Friday, August 27, 2021

 

Town and Country

Richard Jenkyns, Virgil's Experience. Nature and History: Times, Names, and Places (Oxford: Oxford University Press, 1998), p. 174:
[W]e have grown up with the idea of town and country as two separate spheres, whose economies and ways of life are sharply distinct. That is an anachronistic model for almost all the ancient world, and indeed for almost all societies before the Industrial Revolution. Plenty of industry and manufacturing went on in the small country towns of the ancient world and outside them: the making of clothes, the processing of food, building, milling, tanning, fulling, smithying.109 In the course of the nineteenth century mass production and the railway train concentrated manufacturing in larger centres and drew the non-agricultural population away from the country. The number of nailsmiths in Upper Austria dropped from two hundred and ninety-nine to sixty-seven between 1870 and 1890; a village in the Dauphiné which had some thirty-five craftsmen or artisans in 1851 had no more than five by 1896 (a cobbler, a wheel-wright, a dressmaker, a carpenter and a mason), and after 1914 only two.110 Virgil will have grown up in a world where the division between those who lived off the soil and those who drew their income from a city economy was much less marked than the one to which we are used.

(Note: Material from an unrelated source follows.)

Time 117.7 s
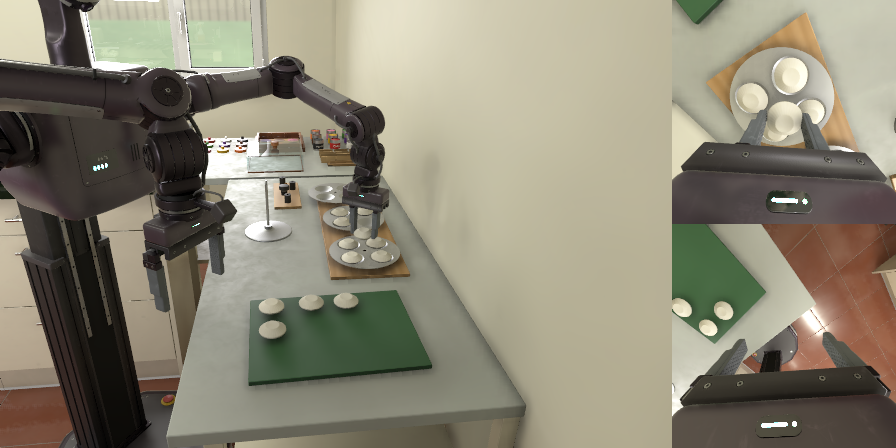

109 F. Millar, 'The World of the Golden Ass', JRS 71 (1981), 63-75, at 72 f.: 'What is more striking in Apuleius is the level and nature of economic activity outside the towns, first in villages ... , and secondly in the countryside itself', 72. Of course Apuleius' novel reflects a world two centuries later than Virgil's. but it will not in these respects have been very different. (For comparison with a more recent period, a study of towns in the Var in the nineteenth century with a population between 1,500 and 5,000 noted a considerable number of small industries like tanneries, paper-mills, silk-weaving, cork, and oil manufacture (T. Zeldin, France 1848-1945: Politics and Anger (Oxford, 1979), 113).

110 N. Stone, Europe Transformed 1878-1919 (London, 1983), 25 (nailsmiths); Zeldin, France 1848-1945: Ambition and Love (1979), 179.